3. publish — npm publish --access public --tag <input>.

Publishing steps

# 1. Bump version + create matching git tag
npm version patch          # or minor / major

# 2. Push commit and tag together
git push origin main --follow-tags

# 3. Trigger the workflow
#    GitHub → Actions → "Publish to npm" → "Run workflow"
#    tag input: latest (or beta / next for pre-release routing)

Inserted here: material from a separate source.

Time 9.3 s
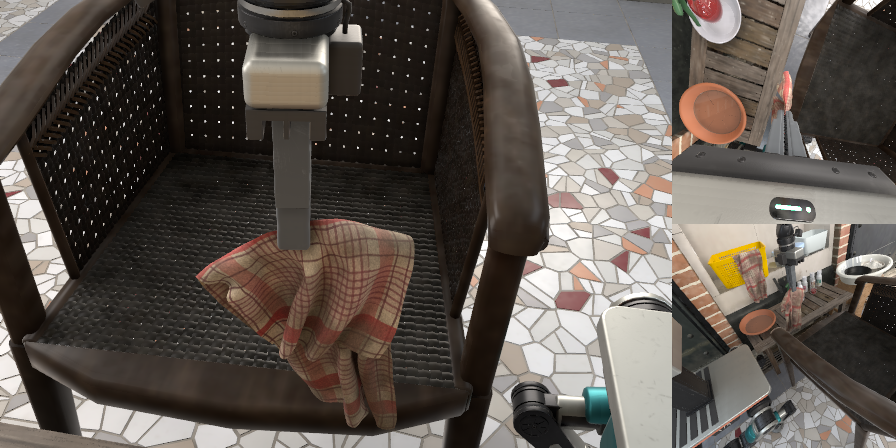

The tag input controls the npm dist-tag, not the version. For a first cautious release, dispatch with next, then promote later:

npm dist-tag add @madmatt112org/spec-workflow-mcp@<version> latest

Required secrets

Set in Settings → Secrets and variables → Actions:

• NPM_TOKEN — npm Granular Access Token with read+write on @madmatt112org/*. 2FA-for-publish must be enabled on the npm account.

Common failure modes

| Error | Cause | Fix | |---|---|---| | Version X.Y.Z is already published | Forgot to bump | npm version patch and re-dispatch | | Expected git tag vX.Y.Z does not exist | Tag missing or not pushed | git tag v<ver> && git push origin v<ver> | | Tag points at <sha> but workflow is running on <sha> | Tag is on a different commit | Move tag (git tag -f v<ver>) or run from the tagged commit | | 403 Forbidden from npm publish | Token lacks scope permission, or org membership wrong | Regenerate token with @madmatt112org/* scope | | check:plugin-version fails in CI | Manifest versions drifted | npm run sync:plugin-version, commit, push |

📄 License

GPL-3.0

Credit

Originally forked from Pimzino/spec-workflow-mcp at version 2.2.6. Upstream did not respond to feature PRs, so this fork carries the work forward independently. Released under the same GPL-3.0 license as upstream.